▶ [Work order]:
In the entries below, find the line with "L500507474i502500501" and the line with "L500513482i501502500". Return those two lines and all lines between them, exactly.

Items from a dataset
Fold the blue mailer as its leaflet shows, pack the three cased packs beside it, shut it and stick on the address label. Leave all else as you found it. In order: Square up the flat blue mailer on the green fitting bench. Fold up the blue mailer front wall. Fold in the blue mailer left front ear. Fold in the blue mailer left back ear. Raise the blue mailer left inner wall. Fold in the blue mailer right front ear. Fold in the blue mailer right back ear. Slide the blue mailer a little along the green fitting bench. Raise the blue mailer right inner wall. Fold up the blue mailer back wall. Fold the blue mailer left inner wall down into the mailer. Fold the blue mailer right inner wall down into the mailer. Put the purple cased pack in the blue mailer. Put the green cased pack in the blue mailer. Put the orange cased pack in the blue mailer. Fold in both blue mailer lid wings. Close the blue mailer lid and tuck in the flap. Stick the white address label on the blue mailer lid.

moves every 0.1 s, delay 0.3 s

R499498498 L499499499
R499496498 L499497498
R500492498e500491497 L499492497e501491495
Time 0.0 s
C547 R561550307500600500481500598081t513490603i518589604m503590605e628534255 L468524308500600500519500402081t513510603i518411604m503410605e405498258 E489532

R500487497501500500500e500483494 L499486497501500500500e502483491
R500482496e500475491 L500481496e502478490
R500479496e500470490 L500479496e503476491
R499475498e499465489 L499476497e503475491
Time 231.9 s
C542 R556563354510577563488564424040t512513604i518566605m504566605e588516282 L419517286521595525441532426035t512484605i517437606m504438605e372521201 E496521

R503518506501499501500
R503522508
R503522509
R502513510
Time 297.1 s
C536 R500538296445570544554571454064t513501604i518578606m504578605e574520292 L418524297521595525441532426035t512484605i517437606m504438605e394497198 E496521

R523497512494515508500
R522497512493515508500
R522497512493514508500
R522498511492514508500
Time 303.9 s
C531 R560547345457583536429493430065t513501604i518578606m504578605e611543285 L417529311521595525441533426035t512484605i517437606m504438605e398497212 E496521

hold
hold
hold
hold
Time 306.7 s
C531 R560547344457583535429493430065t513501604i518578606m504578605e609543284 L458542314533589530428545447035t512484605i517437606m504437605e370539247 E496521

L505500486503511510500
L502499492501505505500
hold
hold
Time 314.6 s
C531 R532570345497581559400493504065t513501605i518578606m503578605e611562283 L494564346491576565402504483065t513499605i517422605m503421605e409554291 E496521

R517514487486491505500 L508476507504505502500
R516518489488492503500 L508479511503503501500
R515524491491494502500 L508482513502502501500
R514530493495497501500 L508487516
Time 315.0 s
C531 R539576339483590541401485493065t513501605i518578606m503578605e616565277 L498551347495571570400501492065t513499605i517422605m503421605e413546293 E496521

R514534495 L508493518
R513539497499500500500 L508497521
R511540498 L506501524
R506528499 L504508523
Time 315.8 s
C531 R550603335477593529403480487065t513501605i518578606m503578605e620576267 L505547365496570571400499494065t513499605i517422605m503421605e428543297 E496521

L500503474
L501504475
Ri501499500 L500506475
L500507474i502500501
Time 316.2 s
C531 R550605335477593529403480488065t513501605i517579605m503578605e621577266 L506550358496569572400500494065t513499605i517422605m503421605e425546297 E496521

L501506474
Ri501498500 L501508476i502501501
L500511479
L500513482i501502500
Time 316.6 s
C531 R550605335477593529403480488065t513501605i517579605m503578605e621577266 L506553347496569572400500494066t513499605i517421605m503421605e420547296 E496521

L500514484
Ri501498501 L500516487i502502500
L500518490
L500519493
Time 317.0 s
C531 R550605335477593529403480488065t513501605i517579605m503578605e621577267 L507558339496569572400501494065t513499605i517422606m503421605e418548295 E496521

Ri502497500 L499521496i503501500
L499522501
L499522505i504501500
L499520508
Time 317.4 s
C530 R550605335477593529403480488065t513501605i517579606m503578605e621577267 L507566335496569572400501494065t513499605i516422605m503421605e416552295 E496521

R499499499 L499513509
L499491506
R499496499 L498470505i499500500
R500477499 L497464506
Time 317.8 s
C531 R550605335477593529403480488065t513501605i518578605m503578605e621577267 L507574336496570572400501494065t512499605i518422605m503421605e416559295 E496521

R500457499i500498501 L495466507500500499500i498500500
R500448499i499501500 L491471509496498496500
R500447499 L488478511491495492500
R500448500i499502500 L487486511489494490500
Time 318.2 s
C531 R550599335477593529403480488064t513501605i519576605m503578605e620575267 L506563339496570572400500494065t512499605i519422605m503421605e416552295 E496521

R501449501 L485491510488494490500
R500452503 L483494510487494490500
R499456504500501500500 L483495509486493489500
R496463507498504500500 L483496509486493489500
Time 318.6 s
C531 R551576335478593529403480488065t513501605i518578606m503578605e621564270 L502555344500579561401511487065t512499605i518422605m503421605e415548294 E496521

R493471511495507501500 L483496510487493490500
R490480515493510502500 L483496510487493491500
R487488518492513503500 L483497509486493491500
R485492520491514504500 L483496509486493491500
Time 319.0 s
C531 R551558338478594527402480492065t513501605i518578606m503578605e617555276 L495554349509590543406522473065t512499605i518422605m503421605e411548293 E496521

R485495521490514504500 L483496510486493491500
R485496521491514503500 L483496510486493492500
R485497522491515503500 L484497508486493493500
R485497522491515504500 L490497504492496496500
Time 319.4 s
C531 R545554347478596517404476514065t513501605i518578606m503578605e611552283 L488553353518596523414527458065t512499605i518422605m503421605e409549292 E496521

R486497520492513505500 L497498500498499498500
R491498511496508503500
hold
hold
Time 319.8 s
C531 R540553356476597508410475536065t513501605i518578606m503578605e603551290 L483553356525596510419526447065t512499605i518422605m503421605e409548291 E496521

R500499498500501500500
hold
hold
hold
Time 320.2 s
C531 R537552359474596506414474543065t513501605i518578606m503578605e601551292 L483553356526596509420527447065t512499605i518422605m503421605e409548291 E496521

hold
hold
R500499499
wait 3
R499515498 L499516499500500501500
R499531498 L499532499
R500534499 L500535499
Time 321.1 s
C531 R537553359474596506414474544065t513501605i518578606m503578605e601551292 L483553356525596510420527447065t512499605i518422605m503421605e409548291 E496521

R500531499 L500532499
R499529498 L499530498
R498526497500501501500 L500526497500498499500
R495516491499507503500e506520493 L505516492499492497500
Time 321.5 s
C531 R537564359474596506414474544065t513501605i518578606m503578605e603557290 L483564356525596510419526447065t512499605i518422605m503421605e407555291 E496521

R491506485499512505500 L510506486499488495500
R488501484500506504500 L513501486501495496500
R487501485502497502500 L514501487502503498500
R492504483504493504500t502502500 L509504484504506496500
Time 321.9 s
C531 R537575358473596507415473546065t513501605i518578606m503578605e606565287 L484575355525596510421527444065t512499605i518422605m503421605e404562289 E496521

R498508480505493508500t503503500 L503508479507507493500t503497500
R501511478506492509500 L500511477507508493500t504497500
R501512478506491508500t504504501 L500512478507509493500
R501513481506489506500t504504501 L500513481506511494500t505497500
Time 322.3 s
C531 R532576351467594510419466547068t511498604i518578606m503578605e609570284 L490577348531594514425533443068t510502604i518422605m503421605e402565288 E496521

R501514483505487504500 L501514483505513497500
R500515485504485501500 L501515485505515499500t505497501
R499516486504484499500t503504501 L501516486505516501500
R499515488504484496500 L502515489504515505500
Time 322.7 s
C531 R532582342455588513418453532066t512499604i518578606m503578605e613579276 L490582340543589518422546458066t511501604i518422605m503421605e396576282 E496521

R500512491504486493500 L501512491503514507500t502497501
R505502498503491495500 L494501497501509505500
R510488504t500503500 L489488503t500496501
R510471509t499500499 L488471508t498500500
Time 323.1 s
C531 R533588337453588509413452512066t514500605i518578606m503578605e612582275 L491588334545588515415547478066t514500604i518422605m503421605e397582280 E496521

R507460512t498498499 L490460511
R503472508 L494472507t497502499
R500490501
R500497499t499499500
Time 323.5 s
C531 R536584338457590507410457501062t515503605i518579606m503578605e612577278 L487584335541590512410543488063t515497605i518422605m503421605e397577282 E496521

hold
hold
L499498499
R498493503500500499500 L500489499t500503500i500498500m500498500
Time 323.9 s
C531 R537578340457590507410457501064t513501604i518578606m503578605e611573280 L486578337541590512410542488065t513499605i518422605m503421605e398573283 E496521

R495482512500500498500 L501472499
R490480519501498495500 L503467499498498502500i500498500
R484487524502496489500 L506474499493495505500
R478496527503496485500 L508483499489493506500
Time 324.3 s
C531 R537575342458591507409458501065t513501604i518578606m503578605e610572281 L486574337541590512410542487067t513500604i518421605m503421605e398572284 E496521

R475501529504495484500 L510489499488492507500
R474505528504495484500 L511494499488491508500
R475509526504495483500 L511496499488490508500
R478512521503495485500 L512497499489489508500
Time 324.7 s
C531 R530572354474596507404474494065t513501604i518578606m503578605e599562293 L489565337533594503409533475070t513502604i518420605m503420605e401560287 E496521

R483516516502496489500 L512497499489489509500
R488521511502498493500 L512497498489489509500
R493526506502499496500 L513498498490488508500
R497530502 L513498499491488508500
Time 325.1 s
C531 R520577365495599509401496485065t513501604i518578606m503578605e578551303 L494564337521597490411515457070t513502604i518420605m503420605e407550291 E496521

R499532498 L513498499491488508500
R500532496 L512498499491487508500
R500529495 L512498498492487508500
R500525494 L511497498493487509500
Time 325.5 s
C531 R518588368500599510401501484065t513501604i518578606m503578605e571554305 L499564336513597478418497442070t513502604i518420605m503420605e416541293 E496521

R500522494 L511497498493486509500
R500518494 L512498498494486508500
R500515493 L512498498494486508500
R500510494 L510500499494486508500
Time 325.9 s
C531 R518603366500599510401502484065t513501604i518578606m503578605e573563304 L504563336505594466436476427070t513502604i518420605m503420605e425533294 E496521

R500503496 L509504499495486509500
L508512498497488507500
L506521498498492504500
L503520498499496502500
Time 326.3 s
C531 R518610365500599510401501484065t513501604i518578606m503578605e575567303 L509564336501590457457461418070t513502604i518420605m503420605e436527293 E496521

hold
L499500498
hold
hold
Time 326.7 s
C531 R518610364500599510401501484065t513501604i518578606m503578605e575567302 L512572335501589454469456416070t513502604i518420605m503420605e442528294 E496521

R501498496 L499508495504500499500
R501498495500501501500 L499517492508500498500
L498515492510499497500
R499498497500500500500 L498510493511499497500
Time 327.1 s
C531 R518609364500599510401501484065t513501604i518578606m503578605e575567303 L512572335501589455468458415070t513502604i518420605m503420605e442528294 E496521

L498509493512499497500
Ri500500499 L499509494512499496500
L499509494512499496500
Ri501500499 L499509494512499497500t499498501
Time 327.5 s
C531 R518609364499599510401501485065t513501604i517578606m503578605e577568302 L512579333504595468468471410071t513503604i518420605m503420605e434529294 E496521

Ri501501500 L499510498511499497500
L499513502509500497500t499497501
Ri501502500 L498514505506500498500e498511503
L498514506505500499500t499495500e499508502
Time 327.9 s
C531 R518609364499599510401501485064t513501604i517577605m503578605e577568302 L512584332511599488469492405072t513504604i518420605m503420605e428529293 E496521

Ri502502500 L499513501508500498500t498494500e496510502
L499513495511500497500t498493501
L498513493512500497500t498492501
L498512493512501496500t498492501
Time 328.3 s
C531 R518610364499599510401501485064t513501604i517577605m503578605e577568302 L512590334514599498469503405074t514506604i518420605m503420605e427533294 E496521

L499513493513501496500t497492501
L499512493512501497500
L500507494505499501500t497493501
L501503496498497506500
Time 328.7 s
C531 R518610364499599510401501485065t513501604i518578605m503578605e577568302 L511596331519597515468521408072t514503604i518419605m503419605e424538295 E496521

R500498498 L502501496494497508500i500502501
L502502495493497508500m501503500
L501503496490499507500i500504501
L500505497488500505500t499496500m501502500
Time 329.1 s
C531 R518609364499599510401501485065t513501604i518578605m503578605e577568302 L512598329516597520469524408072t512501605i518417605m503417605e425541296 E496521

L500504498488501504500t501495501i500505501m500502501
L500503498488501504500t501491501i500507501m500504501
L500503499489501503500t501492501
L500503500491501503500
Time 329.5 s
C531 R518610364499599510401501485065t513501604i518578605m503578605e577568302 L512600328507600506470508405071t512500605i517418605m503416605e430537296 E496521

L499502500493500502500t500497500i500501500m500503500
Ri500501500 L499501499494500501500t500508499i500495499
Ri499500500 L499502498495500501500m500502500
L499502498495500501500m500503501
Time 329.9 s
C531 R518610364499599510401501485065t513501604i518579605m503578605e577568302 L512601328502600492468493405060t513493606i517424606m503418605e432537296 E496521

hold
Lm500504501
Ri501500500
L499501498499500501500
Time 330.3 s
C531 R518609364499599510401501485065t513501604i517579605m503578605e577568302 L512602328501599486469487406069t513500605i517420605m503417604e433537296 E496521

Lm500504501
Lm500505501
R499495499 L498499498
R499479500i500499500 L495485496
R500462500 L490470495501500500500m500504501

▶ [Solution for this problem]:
L500507474i502500501
Time 316.2 s
C531 R550605335477593529403480488065t513501605i517579605m503578605e621577266 L506550358496569572400500494065t513499605i517422605m503421605e425546297 E496521

L501506474
Ri501498500 L501508476i502501501
L500511479
L500513482i501502500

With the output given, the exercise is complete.